O que eu mais apreciava eram as pequenices linguísticas; os detalhes da convivência multi-idiomática, normalizada através do inglês, que às vezes era fluente, às vezes nem tanto, às vezes apenas o suficiente para jogar ping pong. Certo dia, uma professora especializada em sotaques, fluente em cinco línguas, nos deu uma palestra. Ela era capaz de apontar quais as palavras cada nacionalidade não consegue falar direito.Uma zombaria, um flerte com o escracho por parte dela, mas algo muito legal de se participar.


— Ei, Brasil.


Eu era o Brasil, visto que o outro brasileiro, conforme mencionado, era radicado nos EUA desde a infância e assitir uma palestra com dicas de Inglês para estrangeiros era perda de tempo.


— Oi


— Fala thinked.


— fin-que-di


— Viu, haha, brasileiros não conseguem falar o -th e nem o -ed.


Era incrível! Ela fez isso com todos os gringos desavisados da sala. Para efeitos de esclarecimento, o -th necessita de uma liguinha entre os dentes, e o -ed exige que se engula o E, quase como um soluço no meio da palavra. Fato é: essas estripulias com a boca são de imensa dificuldade para nós, brasileiros.


No entanto, existia uma conversa recorrente ainda mais prazerosa que os sotaques carregados: o gênero das coisas. Esta se dava entre os que falavam as línguas latinas, e os que tinham inglês como língua mãe. Talvez você saiba, talvez não, mas para o Inglês (o idioma e o indivíduo), a porta não é A porta, assim como o martelo não é O martelo. Para os objetos não se usam pronomes masculinos ou femininos, e o próprio conceito de que a porta seja umA porta, portanto mulher no universo linguístico, deixa o norte-americano atordoado.

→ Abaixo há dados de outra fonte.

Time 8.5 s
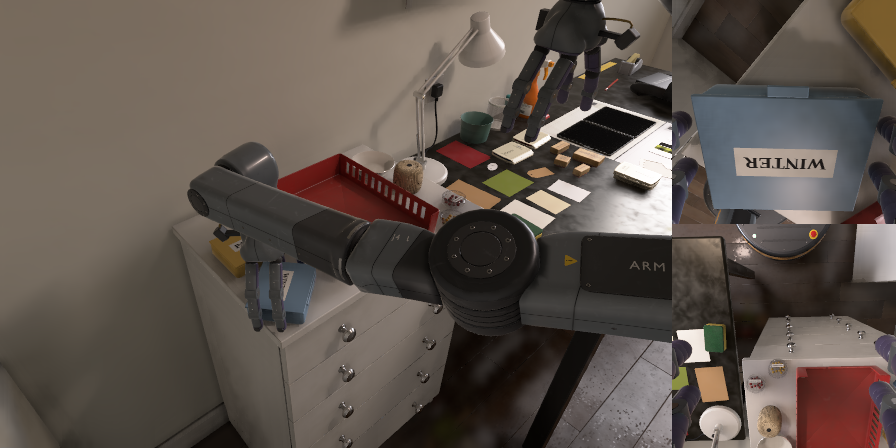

Para nós, pouco se pensa, pois aprendemos desde cedo que a mesa é A mesa, logo, mulher. O corredor, seja longo ou estreito, é O corredor, logo, homem. Para deleite ou indignação dos saxões, esta conversa poderia durar horas.


— E isso?

— Isso chama copo, O copo. É homem.


— Impossível, há de ser mulher!


— Não, o copo é homem, sempre foi.


Por essas memórias tenho muito carinho, mas elas também me intrigam. A discussão está viva, o ano é 2021, poderia o copo ressignificar-se? Afinal, não é o gênero uma construção social? Como poderia o copo, entre os seus, protagonizar sua luta?


Antes, é importante ressaltar que esta é uma família vasta. Há homens, como os copos, e mulheres, como as taças. Além disso, não faltam variações destes recipientes. No almoço de família, haveria de ser o Copo Retrátil, aquele que se usa na praia para evitar descartáveis e está na moda entre os ambientalistas, a iniciar a discussão. O Copo Retrátil é um jovem adulto, antenado, e a fluidez de gênero é algo com que ele se identifica — no caso, elx, ou elu, se identifica. Quem foi que enquadrou os copos em tamanha restrição pronominal? O tópico é quente.


Para o Tio Copo Americano, a discussão pouco importa, o que é de se esperar de quem recebe café, cerveja e cachaça com o mesmo entusiasmo. Já a Canecona de Chopada, prima e fã de sertanejo, acha isso uma palhaçada, pois o primeiro copo foi Adão, e a primeira taça foi Eva, e nada de fluido existe nessa história.


A Tia Taça de Vinho, terrivelmente conservadora, com detalhes em sua lateral e uma bolota de vidro no pé, engrossa o coro da Canecona de Chopada: essa discussão é um absurdo, e o pior, estão ensinando esta baboseira nas escolas.


Os sobrinhos, Copinhos de Shot, tentam explicar que o mundo mudou, é preciso ter respeito, e na escola deles nunca se falou sobre gênero fluido — apesar da diretora, uma garrafa térmica moderna, ter introduzido aulas de educação sexual.


Tia Taça de Martini, já um pouco embriagada, defende que está tudo bem, é coisa da juventude repensar as coisas, e na época dela tudo era muito liberal, tendo ela mesma se relacionado tanto com xícaras delicadas quanto com os copões de uísque bem machos da Tijuca. Enquanto Tia Taça de Martini falava, primo Copo de Requeijão deixou o recinto, esbravejando que não aguenta mais discussão política e que o mundo está muito polarizado.


A matriarca Jarra e o patriarca Bule apenas observam. Sabem que essas discussões vão e vem na família, como daquela vez que a Tulipa de Chopp, neta mais nova, namorou o Copo de Barro, colega da faculdade de ciências sociais e filho da Dona Moringa.